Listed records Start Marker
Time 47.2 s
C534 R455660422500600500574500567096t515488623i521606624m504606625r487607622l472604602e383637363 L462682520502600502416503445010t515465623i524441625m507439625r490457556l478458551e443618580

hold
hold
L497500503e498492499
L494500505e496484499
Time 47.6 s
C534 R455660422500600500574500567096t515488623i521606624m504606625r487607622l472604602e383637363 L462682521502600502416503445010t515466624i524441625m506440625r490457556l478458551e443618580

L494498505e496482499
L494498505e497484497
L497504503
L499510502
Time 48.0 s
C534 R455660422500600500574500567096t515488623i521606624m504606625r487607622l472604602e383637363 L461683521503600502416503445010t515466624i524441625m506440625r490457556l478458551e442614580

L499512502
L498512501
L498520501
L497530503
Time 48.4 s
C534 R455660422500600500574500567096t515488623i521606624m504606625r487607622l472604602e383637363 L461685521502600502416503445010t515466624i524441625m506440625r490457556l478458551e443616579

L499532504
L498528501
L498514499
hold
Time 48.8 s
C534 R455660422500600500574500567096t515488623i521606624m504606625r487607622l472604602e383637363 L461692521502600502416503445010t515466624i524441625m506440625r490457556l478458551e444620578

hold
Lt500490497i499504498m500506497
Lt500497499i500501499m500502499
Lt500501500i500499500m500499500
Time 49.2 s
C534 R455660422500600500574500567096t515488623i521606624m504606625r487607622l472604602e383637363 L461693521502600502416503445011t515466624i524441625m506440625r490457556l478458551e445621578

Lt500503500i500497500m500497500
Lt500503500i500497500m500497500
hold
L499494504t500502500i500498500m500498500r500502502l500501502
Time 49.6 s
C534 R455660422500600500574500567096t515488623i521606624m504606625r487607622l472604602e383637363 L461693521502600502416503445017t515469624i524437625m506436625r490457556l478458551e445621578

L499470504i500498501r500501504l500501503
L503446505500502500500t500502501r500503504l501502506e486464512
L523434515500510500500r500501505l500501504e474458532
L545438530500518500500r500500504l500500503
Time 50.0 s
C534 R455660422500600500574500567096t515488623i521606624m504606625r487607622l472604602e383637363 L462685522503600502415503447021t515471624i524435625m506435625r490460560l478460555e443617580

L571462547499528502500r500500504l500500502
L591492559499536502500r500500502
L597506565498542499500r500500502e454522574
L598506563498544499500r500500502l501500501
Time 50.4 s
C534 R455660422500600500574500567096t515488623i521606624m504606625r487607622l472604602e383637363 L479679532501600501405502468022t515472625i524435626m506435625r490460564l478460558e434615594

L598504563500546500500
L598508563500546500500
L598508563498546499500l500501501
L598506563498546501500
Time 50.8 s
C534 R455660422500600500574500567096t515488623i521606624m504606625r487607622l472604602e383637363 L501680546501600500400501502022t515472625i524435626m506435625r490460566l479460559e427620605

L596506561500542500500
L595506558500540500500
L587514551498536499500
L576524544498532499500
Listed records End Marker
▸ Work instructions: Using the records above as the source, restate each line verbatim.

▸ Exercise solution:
Time 47.2 s
C534 R455660422500600500574500567096t515488623i521606624m504606625r487607622l472604602e383637363 L462682520502600502416503445010t515465623i524441625m507439625r490457556l478458551e443618580

hold
hold
L497500503e498492499
L494500505e496484499
Time 47.6 s
C534 R455660422500600500574500567096t515488623i521606624m504606625r487607622l472604602e383637363 L462682521502600502416503445010t515466624i524441625m506440625r490457556l478458551e443618580

L494498505e496482499
L494498505e497484497
L497504503
L499510502
Time 48.0 s
C534 R455660422500600500574500567096t515488623i521606624m504606625r487607622l472604602e383637363 L461683521503600502416503445010t515466624i524441625m506440625r490457556l478458551e442614580

L499512502
L498512501
L498520501
L497530503
Time 48.4 s
C534 R455660422500600500574500567096t515488623i521606624m504606625r487607622l472604602e383637363 L461685521502600502416503445010t515466624i524441625m506440625r490457556l478458551e443616579

L499532504
L498528501
L498514499
hold
Time 48.8 s
C534 R455660422500600500574500567096t515488623i521606624m504606625r487607622l472604602e383637363 L461692521502600502416503445010t515466624i524441625m506440625r490457556l478458551e444620578

hold
Lt500490497i499504498m500506497
Lt500497499i500501499m500502499
Lt500501500i500499500m500499500
Time 49.2 s
C534 R455660422500600500574500567096t515488623i521606624m504606625r487607622l472604602e383637363 L461693521502600502416503445011t515466624i524441625m506440625r490457556l478458551e445621578

Lt500503500i500497500m500497500
Lt500503500i500497500m500497500
hold
L499494504t500502500i500498500m500498500r500502502l500501502
Time 49.6 s
C534 R455660422500600500574500567096t515488623i521606624m504606625r487607622l472604602e383637363 L461693521502600502416503445017t515469624i524437625m506436625r490457556l478458551e445621578

L499470504i500498501r500501504l500501503
L503446505500502500500t500502501r500503504l501502506e486464512
L523434515500510500500r500501505l500501504e474458532
L545438530500518500500r500500504l500500503
Time 50.0 s
C534 R455660422500600500574500567096t515488623i521606624m504606625r487607622l472604602e383637363 L462685522503600502415503447021t515471624i524435625m506435625r490460560l478460555e443617580

L571462547499528502500r500500504l500500502
L591492559499536502500r500500502
L597506565498542499500r500500502e454522574
L598506563498544499500r500500502l501500501
Time 50.4 s
C534 R455660422500600500574500567096t515488623i521606624m504606625r487607622l472604602e383637363 L479679532501600501405502468022t515472625i524435626m506435625r490460564l478460558e434615594

L598504563500546500500
L598508563500546500500
L598508563498546499500l500501501
L598506563498546501500
Time 50.8 s
C534 R455660422500600500574500567096t515488623i521606624m504606625r487607622l472604602e383637363 L501680546501600500400501502022t515472625i524435626m506435625r490460566l479460559e427620605

L596506561500542500500
L595506558500540500500
L587514551498536499500
L576524544498532499500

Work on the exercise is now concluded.